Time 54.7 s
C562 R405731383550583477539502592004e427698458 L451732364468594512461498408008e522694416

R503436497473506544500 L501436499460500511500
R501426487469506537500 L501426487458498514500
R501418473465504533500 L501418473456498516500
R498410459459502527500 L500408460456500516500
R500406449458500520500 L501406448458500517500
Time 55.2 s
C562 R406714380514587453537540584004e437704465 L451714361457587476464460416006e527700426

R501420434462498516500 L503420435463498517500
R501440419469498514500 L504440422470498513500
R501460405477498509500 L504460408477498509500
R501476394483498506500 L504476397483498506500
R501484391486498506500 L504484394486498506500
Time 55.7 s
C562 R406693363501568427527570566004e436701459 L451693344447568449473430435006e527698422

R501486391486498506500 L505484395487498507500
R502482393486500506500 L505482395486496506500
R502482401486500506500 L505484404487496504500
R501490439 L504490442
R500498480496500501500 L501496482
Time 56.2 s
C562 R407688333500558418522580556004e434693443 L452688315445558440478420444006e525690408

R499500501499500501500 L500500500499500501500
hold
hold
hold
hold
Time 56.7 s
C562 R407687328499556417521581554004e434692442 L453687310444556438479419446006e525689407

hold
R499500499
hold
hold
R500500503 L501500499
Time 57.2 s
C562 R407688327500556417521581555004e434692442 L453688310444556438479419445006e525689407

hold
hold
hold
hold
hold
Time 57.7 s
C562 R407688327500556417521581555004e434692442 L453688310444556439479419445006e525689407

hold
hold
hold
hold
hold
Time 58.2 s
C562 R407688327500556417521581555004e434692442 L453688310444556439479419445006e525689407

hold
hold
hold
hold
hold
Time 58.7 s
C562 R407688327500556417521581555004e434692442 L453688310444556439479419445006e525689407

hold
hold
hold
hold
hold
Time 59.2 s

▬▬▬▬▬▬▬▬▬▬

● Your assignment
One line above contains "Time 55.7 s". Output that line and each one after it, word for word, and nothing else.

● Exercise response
Time 55.7 s
C562 R406693363501568427527570566004e436701459 L451693344447568449473430435006e527698422

R501486391486498506500 L505484395487498507500
R502482393486500506500 L505482395486496506500
R502482401486500506500 L505484404487496504500
R501490439 L504490442
R500498480496500501500 L501496482
Time 56.2 s
C562 R407688333500558418522580556004e434693443 L452688315445558440478420444006e525690408

R499500501499500501500 L500500500499500501500
hold
hold
hold
hold
Time 56.7 s
C562 R407687328499556417521581554004e434692442 L453687310444556438479419446006e525689407

hold
R499500499
hold
hold
R500500503 L501500499
Time 57.2 s
C562 R407688327500556417521581555004e434692442 L453688310444556438479419445006e525689407

hold
hold
hold
hold
hold
Time 57.7 s
C562 R407688327500556417521581555004e434692442 L453688310444556439479419445006e525689407

hold
hold
hold
hold
hold
Time 58.2 s
C562 R407688327500556417521581555004e434692442 L453688310444556439479419445006e525689407

hold
hold
hold
hold
hold
Time 58.7 s
C562 R407688327500556417521581555004e434692442 L453688310444556439479419445006e525689407

hold
hold
hold
hold
hold
Time 59.2 s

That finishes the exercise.